Whenever the Church of England gets a favourable headline on the BBC, you can be sure that it will relate to it embracing leftist causes. Global warming hysteria is one of the Left’s favourite causes – in fact I would suggest it has taken on quasi-religious importance to those who worship at the church of the Rev Al Gore. So maybe it’s no big surprise to see the prominence the BBC gives to the story that two senior bishops are urging people to cut back on carbon for Lent instead of the conventional chocolate or alcohol.
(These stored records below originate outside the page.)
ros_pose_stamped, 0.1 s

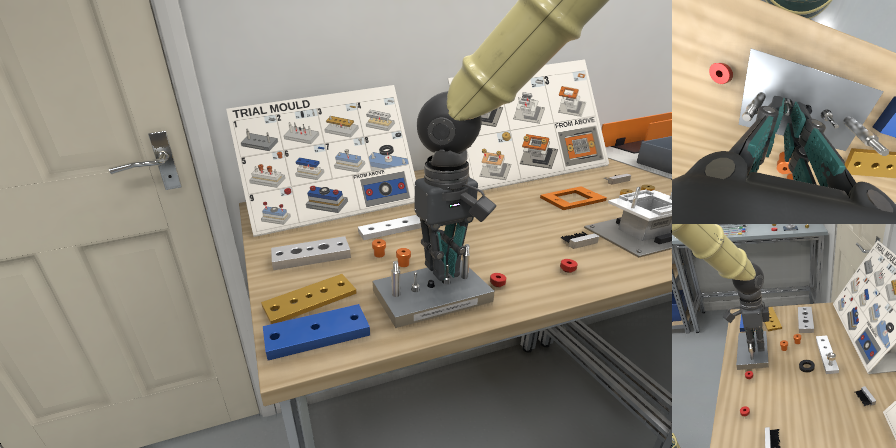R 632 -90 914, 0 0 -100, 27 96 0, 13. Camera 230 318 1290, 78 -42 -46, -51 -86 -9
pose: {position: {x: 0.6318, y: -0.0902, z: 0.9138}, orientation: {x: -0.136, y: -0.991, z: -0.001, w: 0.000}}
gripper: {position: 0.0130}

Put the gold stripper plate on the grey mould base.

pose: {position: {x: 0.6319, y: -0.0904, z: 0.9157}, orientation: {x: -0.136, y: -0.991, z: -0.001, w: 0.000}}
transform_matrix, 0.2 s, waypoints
The Bishops of London and Liverpool, Dr Richard Chartres and James Jones, are launching the Carbon Fast at Trafalgar Square with aid agency Tearfund. They hope to encourage people to reduce their carbon footprint for 40 days. Bishop Jones, who is vice president of Tearfund, said: “It is the poor who are already suffering the effects of climate change. To carry on regardless of their plight is to fly in the face of Christian teaching.” One Tearfund employee will camp outside the charity’s offices in Teddington for a week in an attempt to reduce his emissions to that of an average Malawian farmer. God preserve us from liberal angst. Dr Chartres called for “individual and collective action”.
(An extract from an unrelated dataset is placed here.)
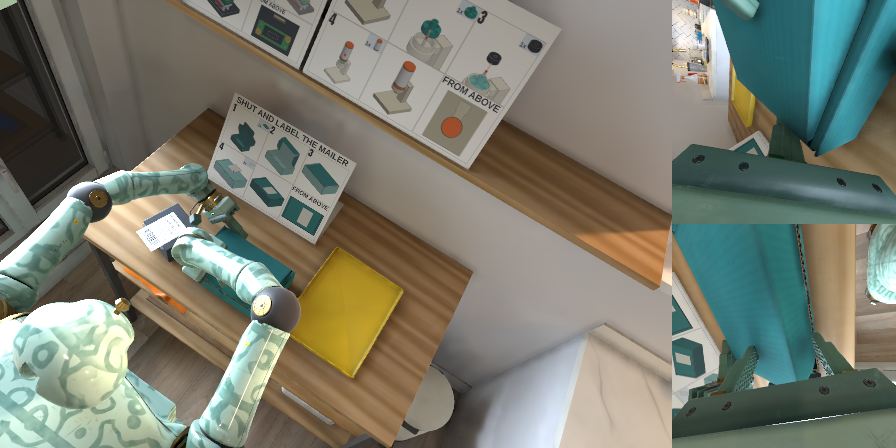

OK, so these two Bishops buy into the global warming alarmism so assiduously cultivated by the BBC. But why is that EVERY person who the BBC allows to comment on this story all share the one viewpoint? Whatever happened to plurality of opinion? Is there no-one that the BBC can find to oppose the AGW hysteria? There are MANY in the scientific community who do not buy into the carbon emission obsession, there are many within the religious community who also do not see it the same way as these two Bishops do. But time after time, when it comes to this topic, the BBC ONLY allows one view. That is neither fair nor balanced and it’s high time that the high priests of global warming hysteria in the BBC were held to account. We need less hot air from them.